А между этими фанфарами, освященными веками, – восхваления и прощания – мы в изобилии услышим, как звучат чары истории. Королевский выход: соло трубы. Послеполуденный отдых фавна: дудочка, рядящаяся под флейту Пана. Музыкальное оформление может включать какофонию глокеншпиля и ситара или безумную тарантеллу на пикколо. В нем могут звучать щелчки бамбуковых палок и глиссандо на арфе, обозначающие превращения, советы, откровения. Литавры – война. Грохот алюминиевых листов – иеремиада или буря. Виолончель – стенанья.

Все остальное обозначают деревянные духовые: гобой – утку, кларнет – кошку, как нам помнится. И неизменно die Zauberflöte [1]– звуки волшебства. Флейта – механический соловей; флейта – ветер сменился; флейта – загадка, рифма и мораль.

Какая еще мораль? Зачем это все? Мораль, о которой мы можем спорить еще долго, когда пойдем домой, – столетиями можем спорить, – иногда куплет, присобаченный к концу, как «аминь» к госпелу, а иногда тайна, свернутая, произвольная и зашифрованная в слогах пьесы, – слогах того, что сказано и осталось невысказанным. Полезно помнить, что предполагал Эрик Кристиан Хагард, переводчик сказок Ханса Кристиана Андерсена с датского: «Сказка – удел бедняков. Я не знаю ни одной сказки, которая бы возвеличивала тирана или становилась на сторону сильного против слабого. Фашистская волшебная сказка – нелепость».

Нам придется поверить ему на слово, пока мы сами не переживем того, что последует дальше, поэтому – тш‑ш, пальто засуньте под сиденья.

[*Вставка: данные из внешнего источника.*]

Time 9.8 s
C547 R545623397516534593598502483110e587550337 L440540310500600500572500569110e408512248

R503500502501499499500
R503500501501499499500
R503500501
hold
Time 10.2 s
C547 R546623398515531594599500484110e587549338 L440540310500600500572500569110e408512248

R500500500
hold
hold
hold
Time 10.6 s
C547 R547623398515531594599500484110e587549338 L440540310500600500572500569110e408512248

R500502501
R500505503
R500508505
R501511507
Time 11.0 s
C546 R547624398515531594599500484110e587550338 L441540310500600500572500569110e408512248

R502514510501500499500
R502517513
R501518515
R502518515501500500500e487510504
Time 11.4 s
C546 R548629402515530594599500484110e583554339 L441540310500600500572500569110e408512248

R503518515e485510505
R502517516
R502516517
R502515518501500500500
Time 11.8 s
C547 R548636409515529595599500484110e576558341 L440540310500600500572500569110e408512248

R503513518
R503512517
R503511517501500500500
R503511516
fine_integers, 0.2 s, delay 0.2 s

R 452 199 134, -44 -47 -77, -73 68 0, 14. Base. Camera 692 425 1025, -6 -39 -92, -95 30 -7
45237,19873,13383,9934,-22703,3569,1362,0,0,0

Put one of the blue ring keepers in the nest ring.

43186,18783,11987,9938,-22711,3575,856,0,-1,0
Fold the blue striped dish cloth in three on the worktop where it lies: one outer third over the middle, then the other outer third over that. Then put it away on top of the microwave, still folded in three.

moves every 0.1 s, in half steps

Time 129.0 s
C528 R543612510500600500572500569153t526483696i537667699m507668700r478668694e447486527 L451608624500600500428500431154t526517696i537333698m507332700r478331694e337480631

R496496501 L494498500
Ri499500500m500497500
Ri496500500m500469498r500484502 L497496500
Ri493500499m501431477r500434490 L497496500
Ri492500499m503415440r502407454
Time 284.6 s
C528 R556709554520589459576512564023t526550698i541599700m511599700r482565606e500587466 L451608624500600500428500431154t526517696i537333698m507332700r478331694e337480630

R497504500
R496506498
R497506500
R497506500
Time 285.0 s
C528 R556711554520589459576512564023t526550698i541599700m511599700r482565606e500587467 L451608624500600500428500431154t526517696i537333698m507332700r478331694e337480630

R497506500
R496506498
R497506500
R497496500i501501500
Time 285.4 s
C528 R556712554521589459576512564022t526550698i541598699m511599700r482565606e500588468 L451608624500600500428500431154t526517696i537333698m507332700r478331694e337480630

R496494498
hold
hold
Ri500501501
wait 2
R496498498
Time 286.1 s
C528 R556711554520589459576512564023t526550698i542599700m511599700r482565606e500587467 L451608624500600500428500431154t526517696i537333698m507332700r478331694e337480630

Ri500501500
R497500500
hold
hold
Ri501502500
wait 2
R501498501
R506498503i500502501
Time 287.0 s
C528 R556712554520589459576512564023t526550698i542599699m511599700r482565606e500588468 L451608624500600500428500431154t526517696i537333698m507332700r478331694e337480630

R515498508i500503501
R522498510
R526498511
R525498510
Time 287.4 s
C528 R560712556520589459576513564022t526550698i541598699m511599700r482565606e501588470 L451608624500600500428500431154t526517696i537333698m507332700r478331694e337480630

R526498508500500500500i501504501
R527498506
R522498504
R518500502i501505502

Волшебство настраивается. Почти пора.

Но что за пора‑то? В какие поры происходит эта сказка? Программа наша хитра и об этом умалчивает. Джейн Лэнгдон, автор эфемерных и повседневных фантазий для детей, считает, что время действия сказки – где‑то между падением Константинополя и изобретением двигателя внутреннего сгорания. Вполне точный период – или, я хотел сказать, вполне смутный; но сама сказка у нас – пройдоха, она не преминет соврать. Она – анахронизм с лихвой. Всегда и везде вылезает наружу, открыто или под личиной, чистокровная или помесь, но – цветущая, как сам грех.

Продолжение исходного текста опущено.